Production requires someone to explicitly create a semantic version tag. This is intentional — deploying to production should be a deliberate, auditable action. The ArgoCD Image Updater
filters tags with regexp:^v[0-9]+\.[0-9]+\.[0-9]+$, so only proper semver tags trigger production deployments. QA tags (qa-v1.0.47) are invisible to production.
The ArgoCD Chapter#
The final evolution was GitOps with ArgoCD . The pipeline no longer deploys anything — it builds an image, pushes it, and walks away. ArgoCD watches the registry, detects the new tag, and syncs the cluster.
Before: Pipeline → SSH → server → restart service
Middle: Pipeline → Docker build → push → docker compose up
Now: Pipeline → Docker build → push → done
ArgoCD → detects new image → syncs cluster → deployed
Nobody runs kubectl apply. Nobody SSH-es into anything. The cluster state is defined in Git and enforced by ArgoCD. If someone manually modifies the cluster, ArgoCD reverts it.
Deployment Strategies I Haven’t Used (But Should Know)#
Our current setup uses Kubernetes rolling updates — the default. Pods replace one at a time, zero downtime, works fine. But there are more sophisticated strategies:
Blue-Green: two identical environments. Deploy to the inactive one, test it, switch traffic instantly.
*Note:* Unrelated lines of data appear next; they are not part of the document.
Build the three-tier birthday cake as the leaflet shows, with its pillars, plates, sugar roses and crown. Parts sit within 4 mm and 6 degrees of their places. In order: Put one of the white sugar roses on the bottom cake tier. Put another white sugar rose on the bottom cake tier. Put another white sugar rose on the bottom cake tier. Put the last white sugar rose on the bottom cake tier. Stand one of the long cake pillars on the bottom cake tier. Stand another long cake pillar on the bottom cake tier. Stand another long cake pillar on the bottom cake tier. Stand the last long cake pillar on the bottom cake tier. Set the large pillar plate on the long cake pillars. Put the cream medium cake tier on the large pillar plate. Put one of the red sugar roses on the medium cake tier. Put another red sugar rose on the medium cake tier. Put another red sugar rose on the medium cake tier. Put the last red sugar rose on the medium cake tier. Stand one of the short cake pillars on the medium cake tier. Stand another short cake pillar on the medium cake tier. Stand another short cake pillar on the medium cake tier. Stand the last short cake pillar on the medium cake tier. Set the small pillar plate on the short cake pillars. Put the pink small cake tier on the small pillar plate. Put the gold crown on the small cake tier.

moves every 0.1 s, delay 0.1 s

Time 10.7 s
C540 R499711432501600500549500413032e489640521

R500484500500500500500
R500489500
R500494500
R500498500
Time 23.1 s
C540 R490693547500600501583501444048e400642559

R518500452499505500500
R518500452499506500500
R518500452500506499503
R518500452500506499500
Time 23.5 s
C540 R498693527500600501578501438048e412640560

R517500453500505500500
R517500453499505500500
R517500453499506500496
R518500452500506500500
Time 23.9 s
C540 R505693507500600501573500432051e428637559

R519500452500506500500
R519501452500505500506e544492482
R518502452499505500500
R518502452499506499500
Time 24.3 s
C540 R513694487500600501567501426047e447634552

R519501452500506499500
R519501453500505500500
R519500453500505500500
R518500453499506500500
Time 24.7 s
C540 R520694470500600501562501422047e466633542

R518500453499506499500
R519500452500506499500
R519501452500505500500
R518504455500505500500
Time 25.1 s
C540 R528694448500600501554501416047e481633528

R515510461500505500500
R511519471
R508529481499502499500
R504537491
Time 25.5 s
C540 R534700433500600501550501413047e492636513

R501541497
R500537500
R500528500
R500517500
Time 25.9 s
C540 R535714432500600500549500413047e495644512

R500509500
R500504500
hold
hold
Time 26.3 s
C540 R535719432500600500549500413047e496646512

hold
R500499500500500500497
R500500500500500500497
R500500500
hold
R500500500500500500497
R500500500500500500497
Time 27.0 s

Rollback = switch back. The cost: double the infrastructure during deployments.
Canary: route 5% of traffic to the new version. Monitor. If it’s stable, increase to 20%, then 50%, then 100%. The smallest blast radius, but you need traffic splitting and good monitoring to detect issues in that 5%.
Feature Flags: deploy the code but hide it behind a flag. Enable for specific users or percentages. Decouple deployment (code is live) from release (feature is enabled). Kill switch if something breaks.
We use rolling updates because they’re simple and sufficient for our scale. If I were starting fresh with higher traffic and stricter SLAs, I’d look at canary deployments with Prometheus-based automated rollback.
The Pattern#
Looking back, each evolution solved a specific pain point:
| Era | Pain | Solution |
|---|---|---|
| SSH + rsync | Fragile, manual, divergent state | Docker (immutable images) |
| Docker Compose | Single machine, brief downtime | Kubernetes (multi-node, rolling updates) |
| kubectl apply | Drift, no audit trail, manual | ArgoCD (Git-driven, self-healing) |
| Manual tagging | Human error in deploys | Auto-tagging QA, semver filtering prod |
Each step removed a manual intervention. The pipeline got shorter (from the CI/CD perspective) while the delivery system got more sophisticated. The current state: a developer merges a PR, and 5 minutes later, it’s running in QA. No human touched the deployment.